Cross-reference the session id against sessions.json to find which session key it is bound to, then reset.

The takeaway Link to heading

Editing a config file does not mean every running session honours the change. Anything keyed by session, conversation, or workspace can cache config values at creation time and outlive later edits. When I change a default in a system with long-running sessions now, I look for the existing sessions and either reset them or accept that the change is forward-only.

Postscript: the upgrade rabbit hole Link to heading

After the fix I tried to upgrade OpenClaw to the latest stable release. That cost me another forty minutes:

The upgrade triggered exhaustive plugin runtime-deps staging on the first message. Around 480 MB of cached chunks, ten-plus minutes of 100% CPU with no log output.
Telegram outbound failed because the new HTTP client bypassed /etc/hosts and tried IPv6 first on a VM with no IPv6 routing.

The IPv6 issue had a clean fix:

echo -e 'net.ipv6.conf.all.disable_ipv6=1
net.ipv6.conf.default.disable_ipv6=1
net.ipv6.conf.lo.disable_ipv6=1' | sudo tee /etc/sysctl.d/99-disable-ipv6.conf
sudo sysctl -p /etc/sysctl.d/99-disable-ipv6.conf

The runtime-deps staging did not. OpenClaw’s GitHub had a fresh “blocker” issue covering the same regression, with several users pinning to the previous release I had skipped. I rolled back to that release and stopped trying to be the integration test for a stable tag the maintainers had not stabilised yet.
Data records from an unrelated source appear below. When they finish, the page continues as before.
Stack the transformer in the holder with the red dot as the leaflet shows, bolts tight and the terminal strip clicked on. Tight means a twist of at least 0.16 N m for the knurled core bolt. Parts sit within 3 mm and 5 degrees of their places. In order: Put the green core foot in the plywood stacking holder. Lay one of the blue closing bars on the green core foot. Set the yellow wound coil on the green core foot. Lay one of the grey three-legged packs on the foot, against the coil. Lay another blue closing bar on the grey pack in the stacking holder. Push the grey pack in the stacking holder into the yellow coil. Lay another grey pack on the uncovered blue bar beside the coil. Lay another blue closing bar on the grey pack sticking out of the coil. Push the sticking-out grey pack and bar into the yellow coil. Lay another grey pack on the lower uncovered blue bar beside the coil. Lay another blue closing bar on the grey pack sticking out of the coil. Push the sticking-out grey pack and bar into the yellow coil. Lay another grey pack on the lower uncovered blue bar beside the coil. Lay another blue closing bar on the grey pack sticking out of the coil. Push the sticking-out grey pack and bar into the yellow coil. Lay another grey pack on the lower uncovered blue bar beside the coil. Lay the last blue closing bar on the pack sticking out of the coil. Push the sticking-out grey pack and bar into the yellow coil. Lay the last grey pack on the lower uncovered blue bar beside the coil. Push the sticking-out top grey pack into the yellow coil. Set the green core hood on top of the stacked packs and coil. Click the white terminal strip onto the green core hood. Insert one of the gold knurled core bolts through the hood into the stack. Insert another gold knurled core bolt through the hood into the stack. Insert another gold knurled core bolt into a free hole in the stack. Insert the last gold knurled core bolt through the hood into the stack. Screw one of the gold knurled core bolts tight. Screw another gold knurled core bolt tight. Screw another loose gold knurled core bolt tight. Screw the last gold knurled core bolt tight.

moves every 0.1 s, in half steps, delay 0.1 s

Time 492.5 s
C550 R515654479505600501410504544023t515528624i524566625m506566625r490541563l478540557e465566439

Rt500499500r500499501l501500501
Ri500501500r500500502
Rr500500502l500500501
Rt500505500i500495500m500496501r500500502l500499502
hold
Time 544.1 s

openclaw/openclaw#74284: I filed this as a follow-up covering the heartbeat path specifically.
openclaw/openclaw#51677: sessions.json caches stale model after config change. Closed as implemented in v2026.4.22, but the fix targets the reply path.
openclaw/openclaw#67078: /new initialised fresh Telegram DM session on the wrong model. Closed as implemented in v2026.4.20, fixing the /new//reset reset path.